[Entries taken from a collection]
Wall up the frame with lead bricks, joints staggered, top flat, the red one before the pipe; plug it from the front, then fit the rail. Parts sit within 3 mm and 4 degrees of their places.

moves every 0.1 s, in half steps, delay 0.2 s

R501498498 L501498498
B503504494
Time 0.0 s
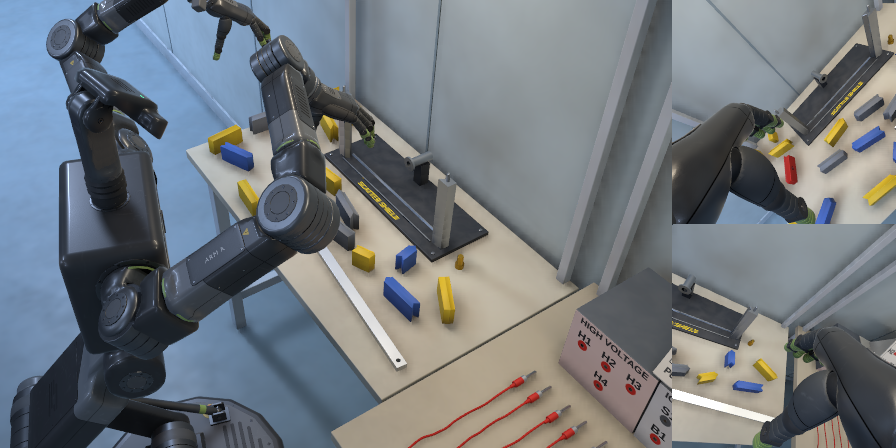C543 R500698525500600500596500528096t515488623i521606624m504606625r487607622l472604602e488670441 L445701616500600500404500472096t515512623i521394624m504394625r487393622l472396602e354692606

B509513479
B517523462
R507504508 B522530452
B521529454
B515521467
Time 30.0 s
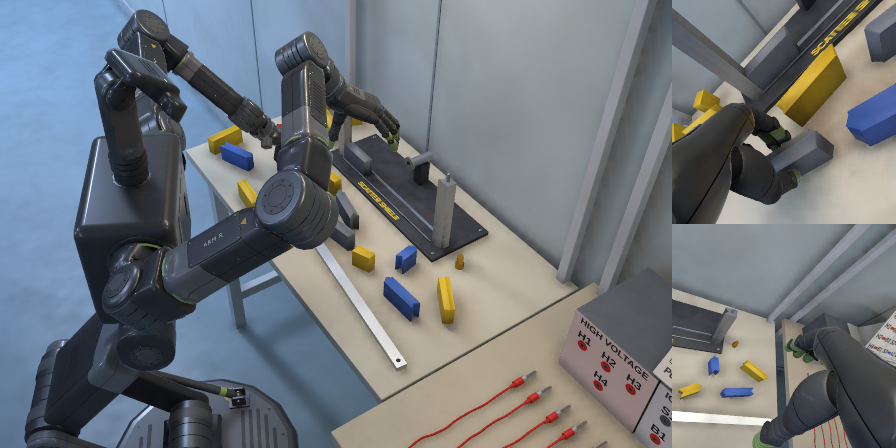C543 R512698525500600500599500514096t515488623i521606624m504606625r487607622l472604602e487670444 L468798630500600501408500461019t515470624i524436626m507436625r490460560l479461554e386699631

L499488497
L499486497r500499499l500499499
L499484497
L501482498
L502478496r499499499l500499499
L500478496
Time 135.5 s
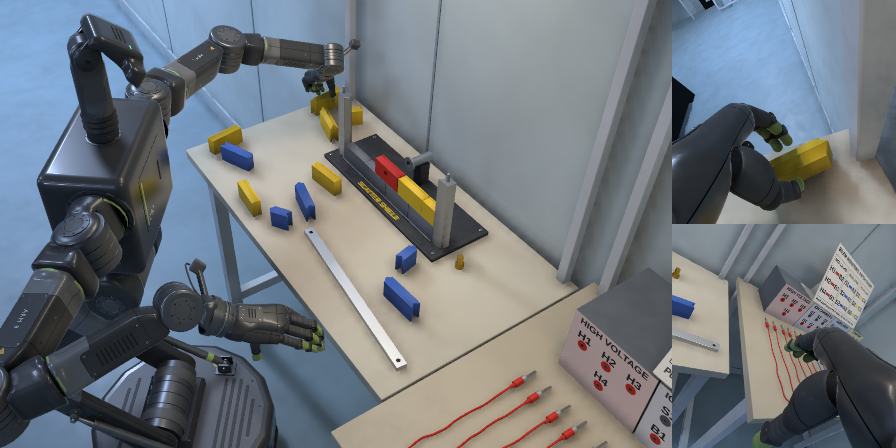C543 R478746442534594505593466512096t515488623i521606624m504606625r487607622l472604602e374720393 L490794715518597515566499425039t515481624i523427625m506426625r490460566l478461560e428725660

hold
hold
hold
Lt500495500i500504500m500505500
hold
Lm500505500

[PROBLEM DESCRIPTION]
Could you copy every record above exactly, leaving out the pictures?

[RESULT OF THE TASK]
Wall up the frame with lead bricks, joints staggered, top flat, the red one before the pipe; plug it from the front, then fit the rail. Parts sit within 3 mm and 4 degrees of their places.

moves every 0.1 s, in half steps, delay 0.2 s

R501498498 L501498498
B503504494
Time 0.0 s
C543 R500698525500600500596500528096t515488623i521606624m504606625r487607622l472604602e488670441 L445701616500600500404500472096t515512623i521394624m504394625r487393622l472396602e354692606

B509513479
B517523462
R507504508 B522530452
B521529454
B515521467
Time 30.0 s
C543 R512698525500600500599500514096t515488623i521606624m504606625r487607622l472604602e487670444 L468798630500600501408500461019t515470624i524436626m507436625r490460560l479461554e386699631

L499488497
L499486497r500499499l500499499
L499484497
L501482498
L502478496r499499499l500499499
L500478496
Time 135.5 s
C543 R478746442534594505593466512096t515488623i521606624m504606625r487607622l472604602e374720393 L490794715518597515566499425039t515481624i523427625m506426625r490460566l478461560e428725660

hold
hold
hold
Lt500495500i500504500m500505500
hold
Lm500505500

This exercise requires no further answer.